In certain scenarios, were the AI agent has a predetermined finite number of actions, state machines can be used for behavioural switching. There are various applications were these can be used, for instance, on a guard patrolling a military base gate. The guard can have the following states:
Idle
Patrol
Search
Attack
Death
The initial state for the guard can be idle. After thirty seconds, the guard will start patrolling an area predefined by way points. On each way point, the guard will idle for thirty seconds. The guard will attack if an enemy is in range, and change state to attack.
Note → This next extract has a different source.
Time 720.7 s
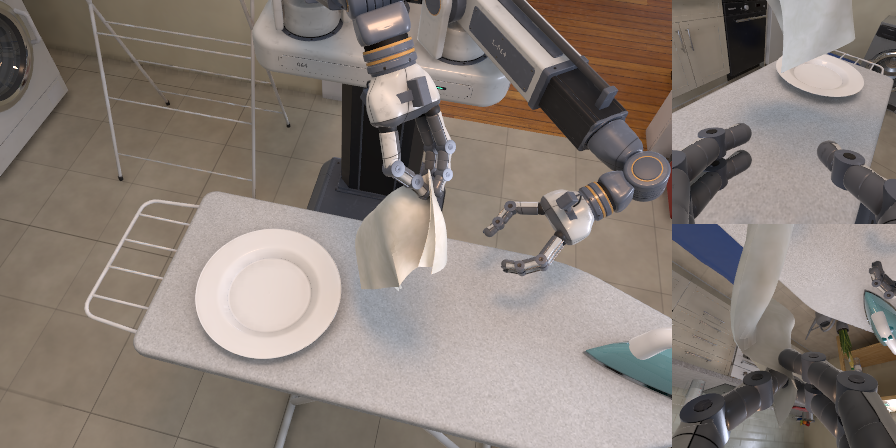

Once the enemy is not within range, the state will change to searching in order to introduce more realism into the scenario, instead of just going back to idle, as if the guard forgot that they were attacking an enemy. The following finite state diagram illustrates how the transitions occur in this scenario:
Another practical example for a finite state machine is the behavior of the ghosts in Pacman (Bourg and Seemann, 2004). The ghosts will chase the player around until a ghost eats the player or the power up is picked up by the player. In the latter, the ghosts will go into a panic state. Once in this state, the player is able to eat the ghosts, were they will change their state to captured, and head back to their starting point.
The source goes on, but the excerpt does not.